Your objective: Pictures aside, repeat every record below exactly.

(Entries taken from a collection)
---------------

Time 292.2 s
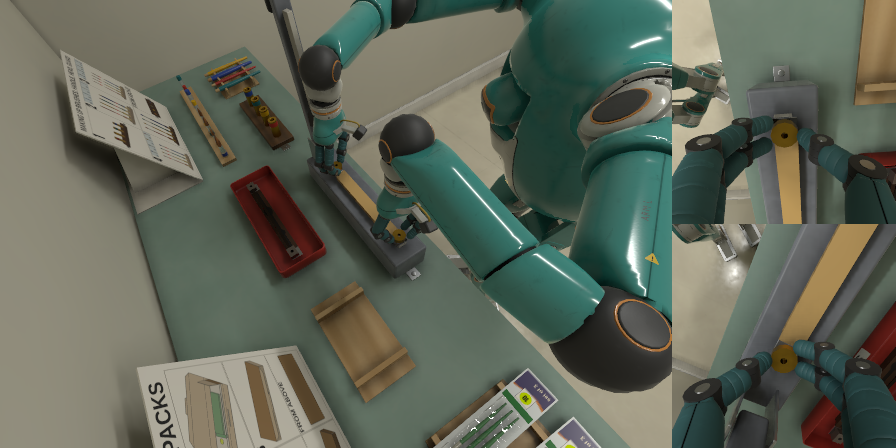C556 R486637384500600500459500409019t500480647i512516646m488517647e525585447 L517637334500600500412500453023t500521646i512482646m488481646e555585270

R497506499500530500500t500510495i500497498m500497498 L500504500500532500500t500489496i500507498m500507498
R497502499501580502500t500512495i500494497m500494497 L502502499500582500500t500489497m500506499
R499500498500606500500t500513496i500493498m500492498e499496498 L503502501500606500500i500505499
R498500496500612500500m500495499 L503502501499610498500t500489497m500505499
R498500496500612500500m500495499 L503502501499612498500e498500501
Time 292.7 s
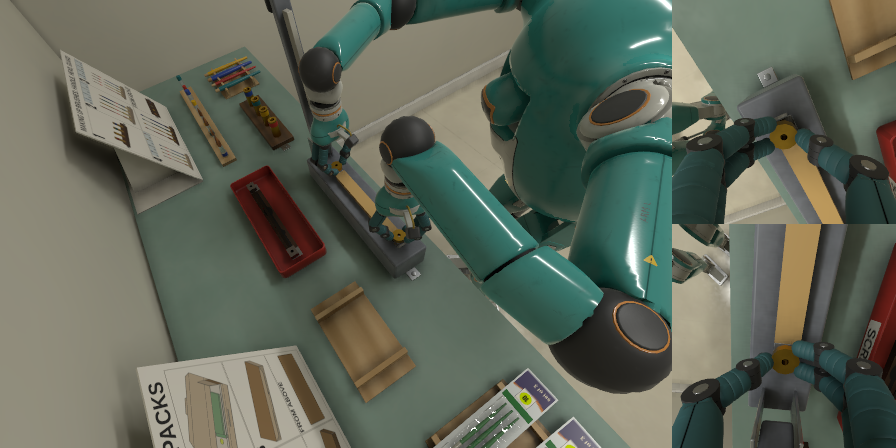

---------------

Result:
Time 292.2 s
C556 R486637384500600500459500409019t500480647i512516646m488517647e525585447 L517637334500600500412500453023t500521646i512482646m488481646e555585270

R497506499500530500500t500510495i500497498m500497498 L500504500500532500500t500489496i500507498m500507498
R497502499501580502500t500512495i500494497m500494497 L502502499500582500500t500489497m500506499
R499500498500606500500t500513496i500493498m500492498e499496498 L503502501500606500500i500505499
R498500496500612500500m500495499 L503502501499610498500t500489497m500505499
R498500496500612500500m500495499 L503502501499612498500e498500501
Time 292.7 s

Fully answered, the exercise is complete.